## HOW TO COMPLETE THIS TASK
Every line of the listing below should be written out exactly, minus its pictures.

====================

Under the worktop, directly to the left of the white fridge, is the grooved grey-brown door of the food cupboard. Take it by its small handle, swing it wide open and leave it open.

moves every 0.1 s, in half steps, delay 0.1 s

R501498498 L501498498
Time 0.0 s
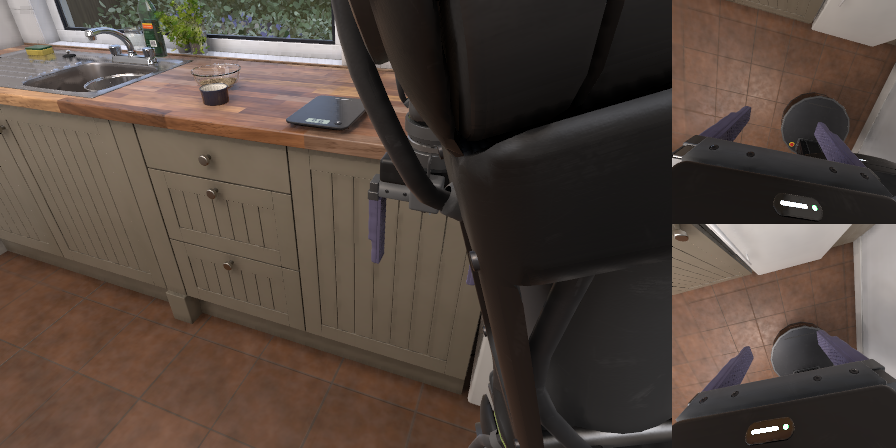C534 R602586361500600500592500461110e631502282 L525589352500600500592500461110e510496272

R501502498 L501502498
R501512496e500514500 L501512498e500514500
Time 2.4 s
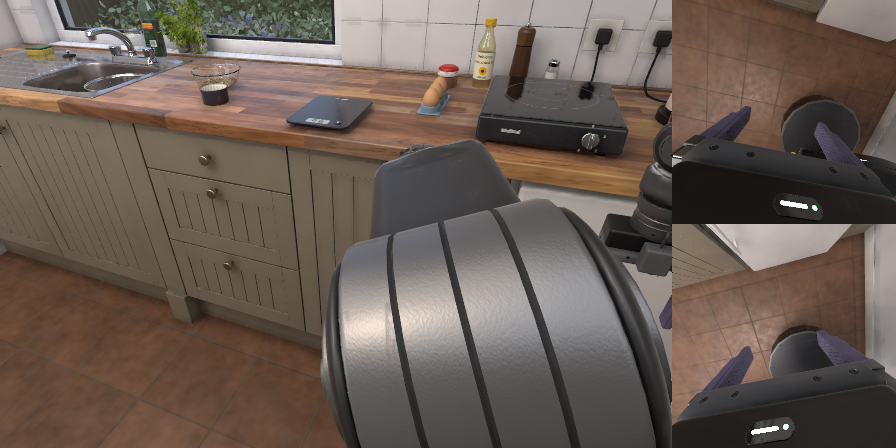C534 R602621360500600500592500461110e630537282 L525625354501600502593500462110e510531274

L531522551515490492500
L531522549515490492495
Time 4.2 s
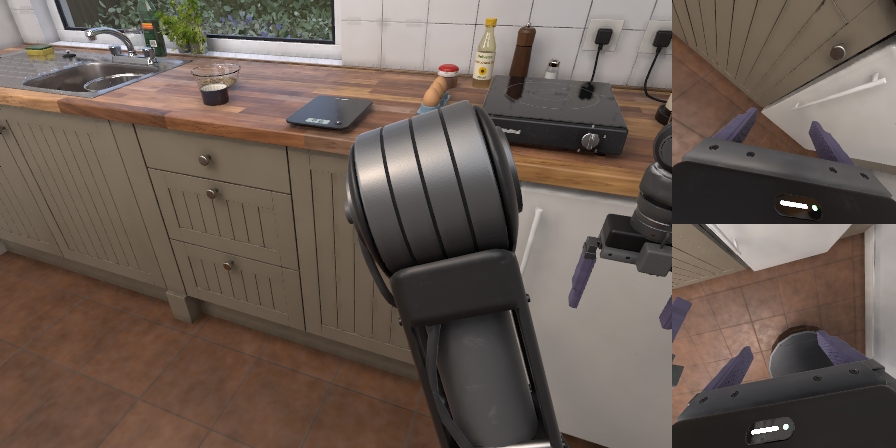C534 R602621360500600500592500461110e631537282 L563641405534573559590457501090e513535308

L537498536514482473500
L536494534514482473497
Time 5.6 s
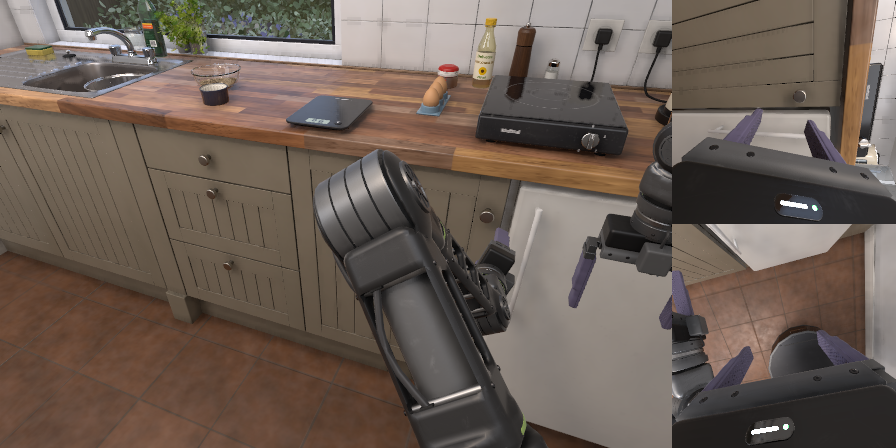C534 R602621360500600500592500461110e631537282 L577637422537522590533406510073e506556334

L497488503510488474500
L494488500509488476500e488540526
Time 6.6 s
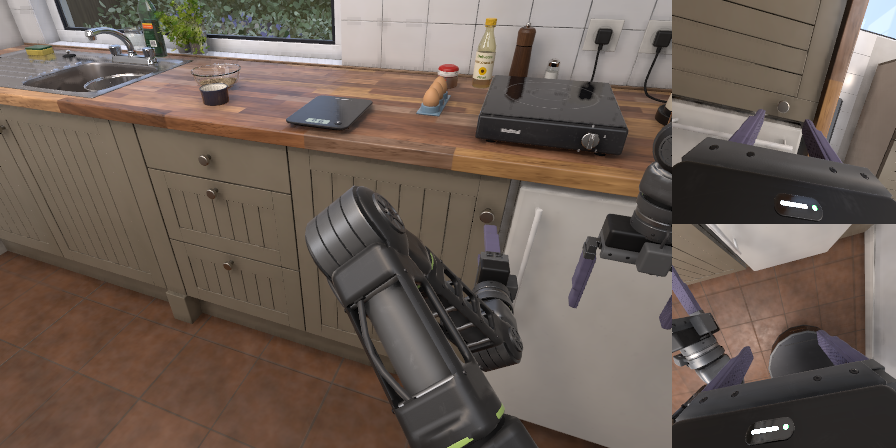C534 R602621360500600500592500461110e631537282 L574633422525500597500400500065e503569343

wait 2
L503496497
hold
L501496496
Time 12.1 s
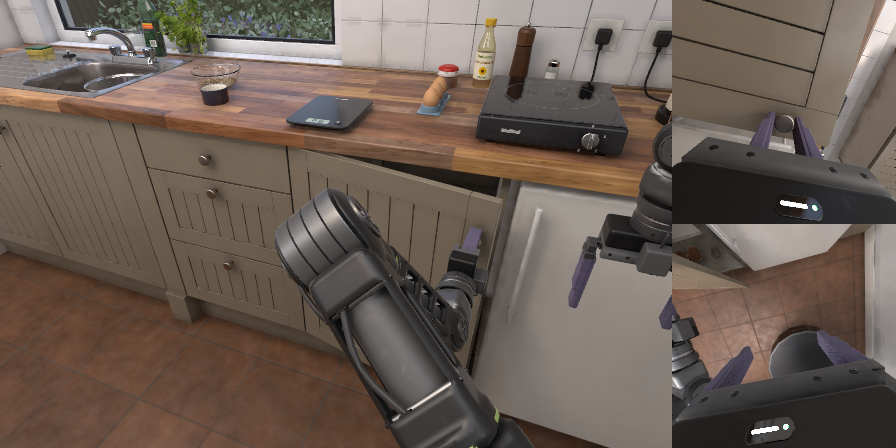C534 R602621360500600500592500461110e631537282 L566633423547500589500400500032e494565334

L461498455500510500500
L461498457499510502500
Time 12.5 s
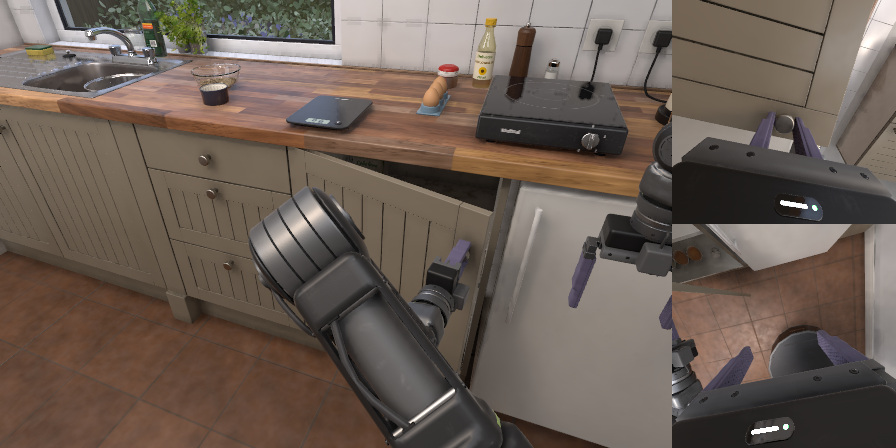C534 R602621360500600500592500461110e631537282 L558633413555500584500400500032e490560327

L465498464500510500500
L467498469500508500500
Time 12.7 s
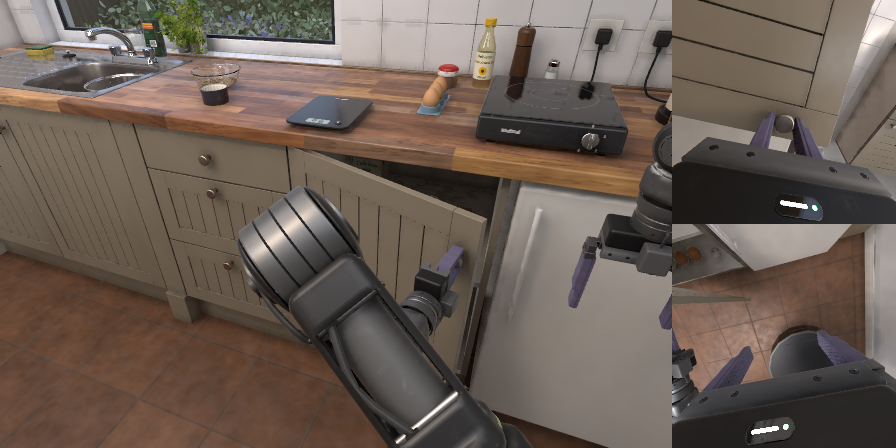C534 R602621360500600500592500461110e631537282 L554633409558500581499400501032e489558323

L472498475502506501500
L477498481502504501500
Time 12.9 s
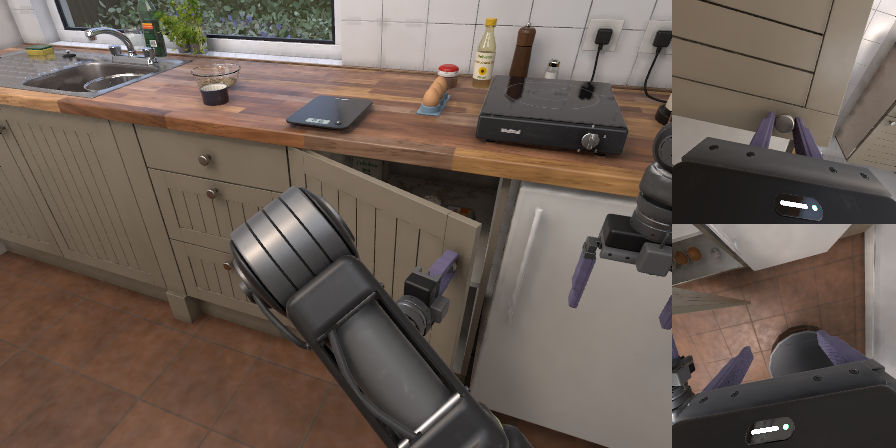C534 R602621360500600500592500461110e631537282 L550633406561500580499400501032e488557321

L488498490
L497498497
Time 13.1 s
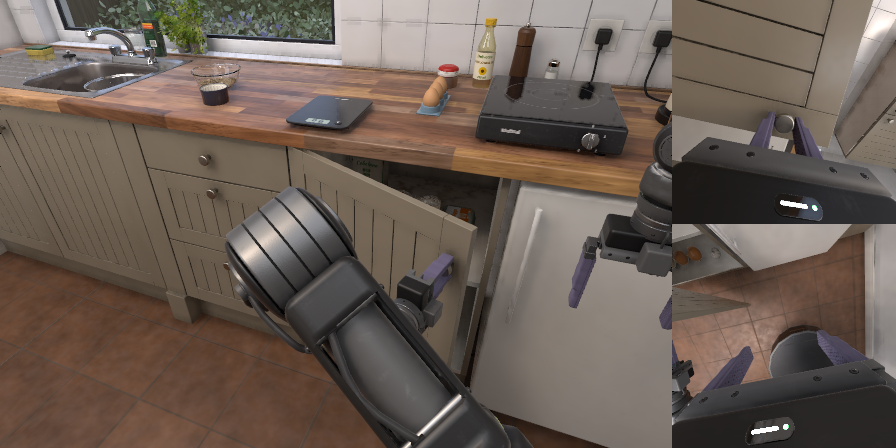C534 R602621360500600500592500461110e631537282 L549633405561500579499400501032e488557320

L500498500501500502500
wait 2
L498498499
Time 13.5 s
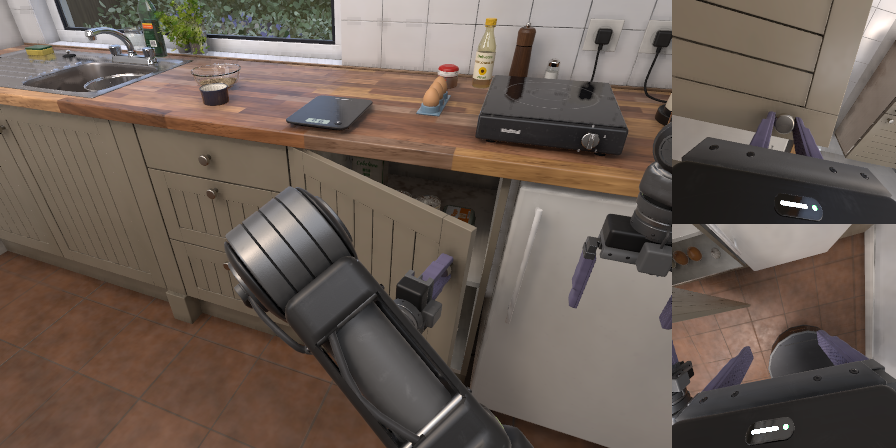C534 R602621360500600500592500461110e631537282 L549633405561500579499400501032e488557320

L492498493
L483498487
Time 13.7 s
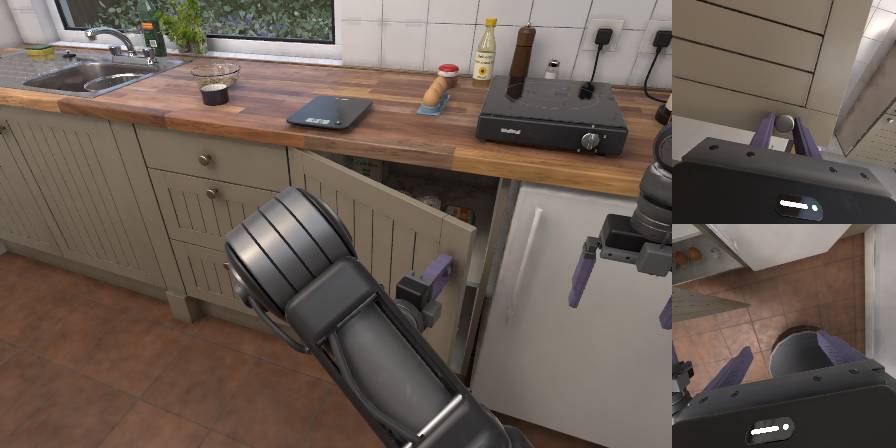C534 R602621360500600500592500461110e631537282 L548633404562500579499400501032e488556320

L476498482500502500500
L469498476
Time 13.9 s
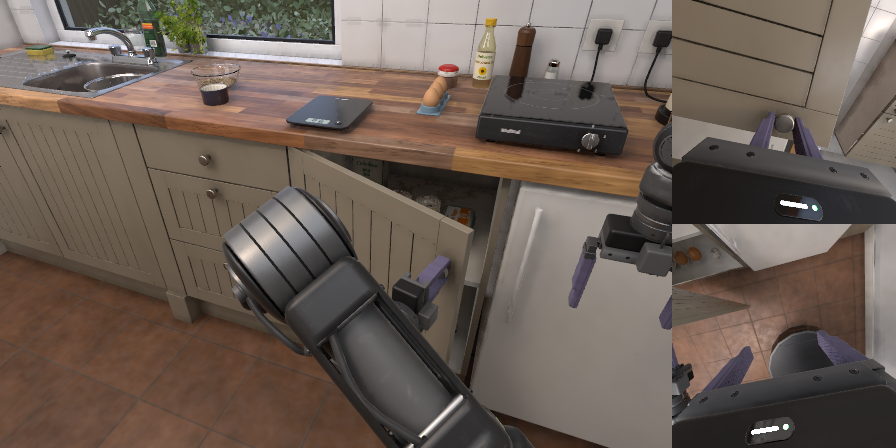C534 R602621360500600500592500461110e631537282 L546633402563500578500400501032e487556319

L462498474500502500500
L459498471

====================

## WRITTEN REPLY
Under the worktop, directly to the left of the white fridge, is the grooved grey-brown door of the food cupboard. Take it by its small handle, swing it wide open and leave it open.

moves every 0.1 s, in half steps, delay 0.1 s

R501498498 L501498498
Time 0.0 s
C534 R602586361500600500592500461110e631502282 L525589352500600500592500461110e510496272

R501502498 L501502498
R501512496e500514500 L501512498e500514500
Time 2.4 s
C534 R602621360500600500592500461110e630537282 L525625354501600502593500462110e510531274

L531522551515490492500
L531522549515490492495
Time 4.2 s
C534 R602621360500600500592500461110e631537282 L563641405534573559590457501090e513535308

L537498536514482473500
L536494534514482473497
Time 5.6 s
C534 R602621360500600500592500461110e631537282 L577637422537522590533406510073e506556334

L497488503510488474500
L494488500509488476500e488540526
Time 6.6 s
C534 R602621360500600500592500461110e631537282 L574633422525500597500400500065e503569343

wait 2
L503496497
hold
L501496496
Time 12.1 s
C534 R602621360500600500592500461110e631537282 L566633423547500589500400500032e494565334

L461498455500510500500
L461498457499510502500
Time 12.5 s
C534 R602621360500600500592500461110e631537282 L558633413555500584500400500032e490560327

L465498464500510500500
L467498469500508500500
Time 12.7 s
C534 R602621360500600500592500461110e631537282 L554633409558500581499400501032e489558323

L472498475502506501500
L477498481502504501500
Time 12.9 s
C534 R602621360500600500592500461110e631537282 L550633406561500580499400501032e488557321

L488498490
L497498497
Time 13.1 s
C534 R602621360500600500592500461110e631537282 L549633405561500579499400501032e488557320

L500498500501500502500
wait 2
L498498499
Time 13.5 s
C534 R602621360500600500592500461110e631537282 L549633405561500579499400501032e488557320

L492498493
L483498487
Time 13.7 s
C534 R602621360500600500592500461110e631537282 L548633404562500579499400501032e488556320

L476498482500502500500
L469498476
Time 13.9 s
C534 R602621360500600500592500461110e631537282 L546633402563500578500400501032e487556319

L462498474500502500500
L459498471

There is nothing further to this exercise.